Most measurements of performance are geared to the needs of 20th-century manufacturing companies. Times have changed. Metrics must change as well.

1. Introduction

Let's get right to the point: companies focus far too much on measuring returns on invested capital (ROIC) rather than on measuring the contributions made by their talented people. The vast majority of companies still gauge their performance using systems that measure internal financial results - systems based on metrics that don't take sufficient notice of the real engines of wealth creation today: the knowledge, relationships, reputations, and other intangibles created by talented people and represented by investments in such activities as R&D, marketing, and training.

Increasingly, companies create wealth by converting these"raw" intangibles into the institutional skills, patents, brands, software, customer bases, intellectual capital, and networks that raise profit per employee and ROIC. These intangibles are true capital, in the sense of delivering cash returns, even though the sources of those returns are intangible.
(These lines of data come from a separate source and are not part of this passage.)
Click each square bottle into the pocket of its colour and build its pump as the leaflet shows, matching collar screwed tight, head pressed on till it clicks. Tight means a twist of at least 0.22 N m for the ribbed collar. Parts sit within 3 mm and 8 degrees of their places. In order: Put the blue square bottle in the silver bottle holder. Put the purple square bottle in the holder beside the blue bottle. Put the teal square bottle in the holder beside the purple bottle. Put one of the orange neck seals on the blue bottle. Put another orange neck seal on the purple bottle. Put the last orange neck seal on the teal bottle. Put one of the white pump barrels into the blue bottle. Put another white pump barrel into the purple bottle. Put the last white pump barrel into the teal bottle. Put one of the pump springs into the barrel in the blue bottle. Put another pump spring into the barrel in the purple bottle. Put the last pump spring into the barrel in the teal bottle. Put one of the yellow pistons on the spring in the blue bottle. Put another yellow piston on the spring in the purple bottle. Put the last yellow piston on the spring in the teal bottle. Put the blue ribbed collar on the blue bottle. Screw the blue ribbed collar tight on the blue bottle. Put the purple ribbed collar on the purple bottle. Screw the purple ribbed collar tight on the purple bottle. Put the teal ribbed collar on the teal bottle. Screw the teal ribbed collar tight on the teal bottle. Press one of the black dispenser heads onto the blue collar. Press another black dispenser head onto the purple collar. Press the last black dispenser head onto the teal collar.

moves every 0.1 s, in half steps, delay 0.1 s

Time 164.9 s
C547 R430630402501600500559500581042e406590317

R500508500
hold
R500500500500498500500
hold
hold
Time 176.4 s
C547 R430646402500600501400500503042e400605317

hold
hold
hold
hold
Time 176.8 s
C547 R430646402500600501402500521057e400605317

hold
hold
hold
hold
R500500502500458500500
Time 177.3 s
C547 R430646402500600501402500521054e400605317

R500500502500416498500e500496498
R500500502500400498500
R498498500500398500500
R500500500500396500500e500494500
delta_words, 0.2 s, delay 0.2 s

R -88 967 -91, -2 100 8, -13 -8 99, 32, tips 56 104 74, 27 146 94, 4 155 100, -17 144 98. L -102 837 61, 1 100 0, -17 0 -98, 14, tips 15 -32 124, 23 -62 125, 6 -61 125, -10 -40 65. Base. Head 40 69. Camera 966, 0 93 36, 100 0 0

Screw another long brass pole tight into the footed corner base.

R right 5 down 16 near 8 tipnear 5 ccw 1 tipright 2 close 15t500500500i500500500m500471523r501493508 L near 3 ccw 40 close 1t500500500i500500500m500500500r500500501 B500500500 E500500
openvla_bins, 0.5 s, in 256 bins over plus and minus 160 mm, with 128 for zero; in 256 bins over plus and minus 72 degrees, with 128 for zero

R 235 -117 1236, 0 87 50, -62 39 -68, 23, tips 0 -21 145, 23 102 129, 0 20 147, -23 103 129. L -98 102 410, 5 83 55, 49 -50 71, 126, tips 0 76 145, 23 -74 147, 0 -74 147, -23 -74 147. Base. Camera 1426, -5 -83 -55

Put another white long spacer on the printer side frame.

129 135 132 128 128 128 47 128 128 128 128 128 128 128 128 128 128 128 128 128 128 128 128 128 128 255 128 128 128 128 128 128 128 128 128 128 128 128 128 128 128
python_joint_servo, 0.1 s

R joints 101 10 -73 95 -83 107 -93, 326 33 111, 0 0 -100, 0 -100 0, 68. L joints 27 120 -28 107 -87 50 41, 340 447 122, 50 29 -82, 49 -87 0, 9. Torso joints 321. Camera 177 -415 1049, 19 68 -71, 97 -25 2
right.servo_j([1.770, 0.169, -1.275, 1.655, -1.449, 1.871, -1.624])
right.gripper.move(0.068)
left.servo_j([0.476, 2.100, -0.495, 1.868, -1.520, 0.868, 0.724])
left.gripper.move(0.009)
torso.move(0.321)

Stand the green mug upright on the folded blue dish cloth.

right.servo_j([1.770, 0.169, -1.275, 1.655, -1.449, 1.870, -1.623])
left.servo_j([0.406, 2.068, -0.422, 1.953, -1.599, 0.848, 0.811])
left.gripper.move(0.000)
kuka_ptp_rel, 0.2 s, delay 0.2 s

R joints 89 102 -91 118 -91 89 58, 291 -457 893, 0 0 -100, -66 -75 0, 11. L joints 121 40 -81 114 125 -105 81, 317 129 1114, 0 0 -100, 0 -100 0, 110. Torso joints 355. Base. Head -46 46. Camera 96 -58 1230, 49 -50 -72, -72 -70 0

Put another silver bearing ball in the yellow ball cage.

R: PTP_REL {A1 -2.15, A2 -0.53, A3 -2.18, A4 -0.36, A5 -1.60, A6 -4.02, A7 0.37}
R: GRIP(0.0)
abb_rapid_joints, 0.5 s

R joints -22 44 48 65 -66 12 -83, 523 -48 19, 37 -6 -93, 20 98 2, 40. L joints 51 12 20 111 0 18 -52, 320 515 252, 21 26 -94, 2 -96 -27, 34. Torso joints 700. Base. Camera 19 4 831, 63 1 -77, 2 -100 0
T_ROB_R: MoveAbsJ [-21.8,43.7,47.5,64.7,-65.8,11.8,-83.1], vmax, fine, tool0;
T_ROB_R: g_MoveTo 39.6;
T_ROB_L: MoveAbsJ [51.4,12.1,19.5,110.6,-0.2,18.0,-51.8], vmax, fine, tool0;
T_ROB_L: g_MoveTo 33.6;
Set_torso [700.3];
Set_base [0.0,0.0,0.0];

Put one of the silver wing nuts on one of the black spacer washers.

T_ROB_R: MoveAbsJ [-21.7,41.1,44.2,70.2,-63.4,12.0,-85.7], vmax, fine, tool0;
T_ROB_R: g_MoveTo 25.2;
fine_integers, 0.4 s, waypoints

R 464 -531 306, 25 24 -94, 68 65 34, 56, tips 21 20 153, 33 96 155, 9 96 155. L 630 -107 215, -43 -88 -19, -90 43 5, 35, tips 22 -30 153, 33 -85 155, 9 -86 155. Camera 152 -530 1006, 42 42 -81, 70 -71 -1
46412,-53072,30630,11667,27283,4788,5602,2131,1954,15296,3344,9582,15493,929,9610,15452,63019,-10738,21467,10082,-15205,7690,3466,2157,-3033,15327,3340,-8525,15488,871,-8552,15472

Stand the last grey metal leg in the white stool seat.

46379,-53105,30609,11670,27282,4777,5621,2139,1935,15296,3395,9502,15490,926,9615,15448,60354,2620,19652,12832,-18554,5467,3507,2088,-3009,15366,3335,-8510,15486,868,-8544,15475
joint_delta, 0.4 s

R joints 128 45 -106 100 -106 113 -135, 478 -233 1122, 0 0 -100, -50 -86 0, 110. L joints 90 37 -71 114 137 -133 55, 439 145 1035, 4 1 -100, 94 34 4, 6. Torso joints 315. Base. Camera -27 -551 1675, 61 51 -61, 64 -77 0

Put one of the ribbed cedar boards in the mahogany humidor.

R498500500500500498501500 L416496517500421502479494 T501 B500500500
Indeed, the most valuable capital that companies possess today is precisely intangible rather than financial.1 Companies should redesign their financial-performance metrics for this new age.

Consider a simple approximation of intangible capital: the market value of a company less its invested financial capital. Using book capital as a crude proxy for financial capital, in 2005 the intangible capital of the world's largest 150 companies was $7.5 trillion, versus $800 billion in 1985.

Despite the evidence that intangibles are now the true source of corporate wealth, companies tightly control discretionary spending on them. Advertising, R&D, new-product development, training, knowledge creation, software projects, and so forth are almost always expensed on a "What can we afford?" basis. Why ?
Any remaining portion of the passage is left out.